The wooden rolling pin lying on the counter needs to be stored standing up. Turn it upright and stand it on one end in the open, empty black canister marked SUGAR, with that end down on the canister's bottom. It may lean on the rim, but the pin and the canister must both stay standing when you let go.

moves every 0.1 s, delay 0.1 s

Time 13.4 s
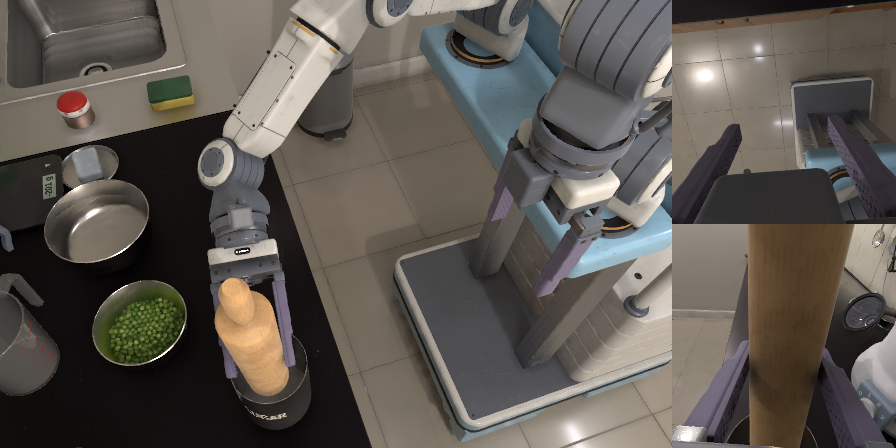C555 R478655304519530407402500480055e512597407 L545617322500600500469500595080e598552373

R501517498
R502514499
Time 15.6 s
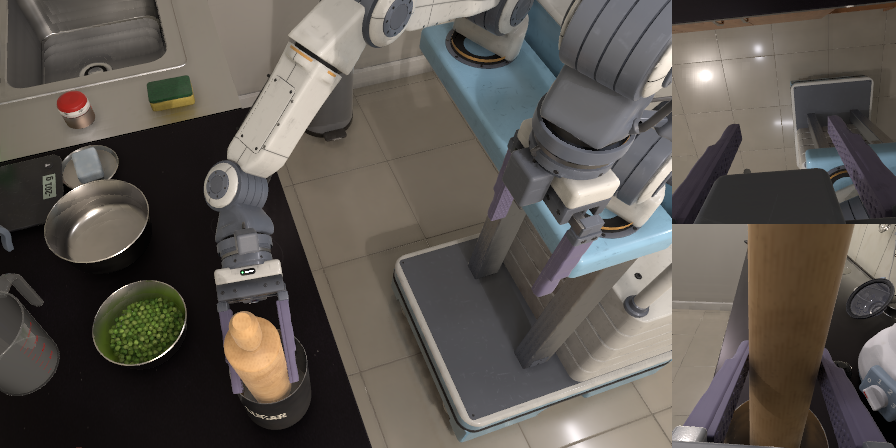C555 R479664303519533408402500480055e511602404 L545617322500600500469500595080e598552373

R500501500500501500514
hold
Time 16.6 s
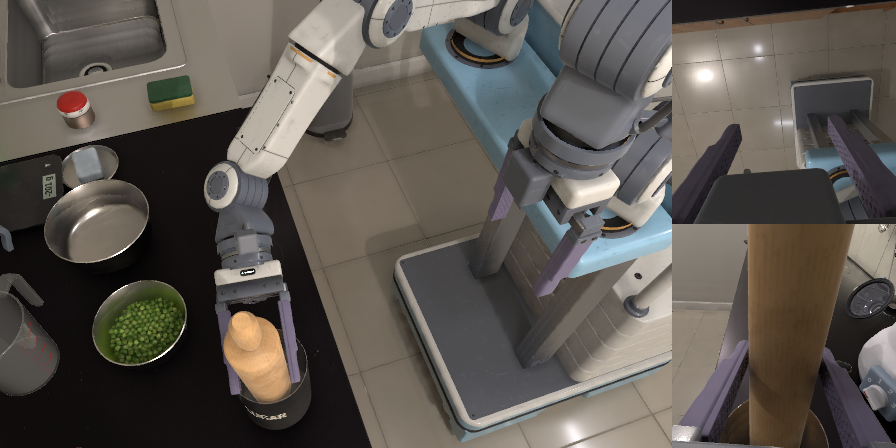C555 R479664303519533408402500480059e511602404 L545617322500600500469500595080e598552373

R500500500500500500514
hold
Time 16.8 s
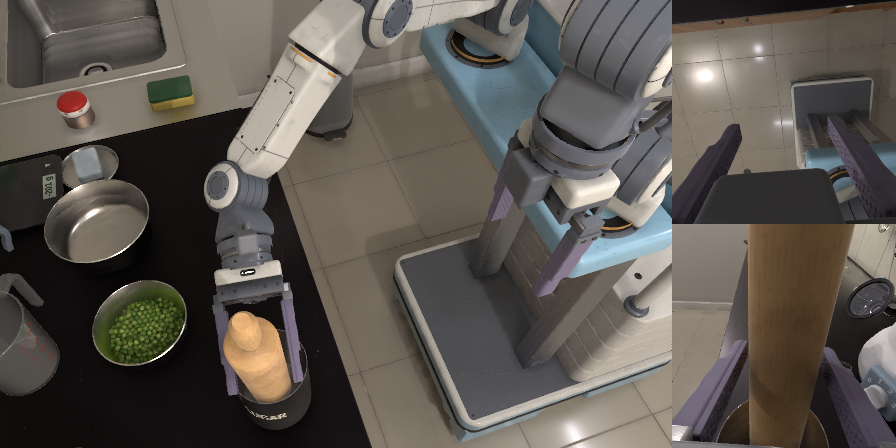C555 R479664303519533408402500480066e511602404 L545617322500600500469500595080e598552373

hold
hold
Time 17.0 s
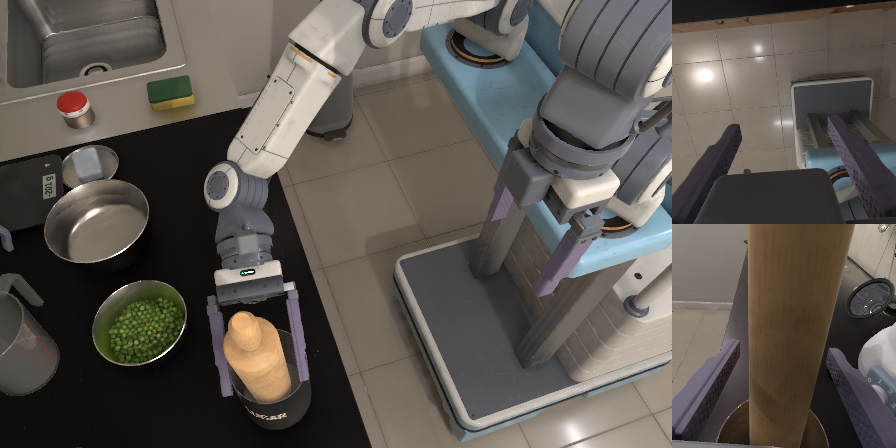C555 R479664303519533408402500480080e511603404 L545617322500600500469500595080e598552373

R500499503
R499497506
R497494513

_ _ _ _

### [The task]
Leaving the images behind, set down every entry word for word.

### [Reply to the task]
The wooden rolling pin lying on the counter needs to be stored standing up. Turn it upright and stand it on one end in the open, empty black canister marked SUGAR, with that end down on the canister's bottom. It may lean on the rim, but the pin and the canister must both stay standing when you let go.

moves every 0.1 s, delay 0.1 s

Time 13.4 s
C555 R478655304519530407402500480055e512597407 L545617322500600500469500595080e598552373

R501517498
R502514499
Time 15.6 s
C555 R479664303519533408402500480055e511602404 L545617322500600500469500595080e598552373

R500501500500501500514
hold
Time 16.6 s
C555 R479664303519533408402500480059e511602404 L545617322500600500469500595080e598552373

R500500500500500500514
hold
Time 16.8 s
C555 R479664303519533408402500480066e511602404 L545617322500600500469500595080e598552373

hold
hold
Time 17.0 s
C555 R479664303519533408402500480080e511603404 L545617322500600500469500595080e598552373

R500499503
R499497506
R497494513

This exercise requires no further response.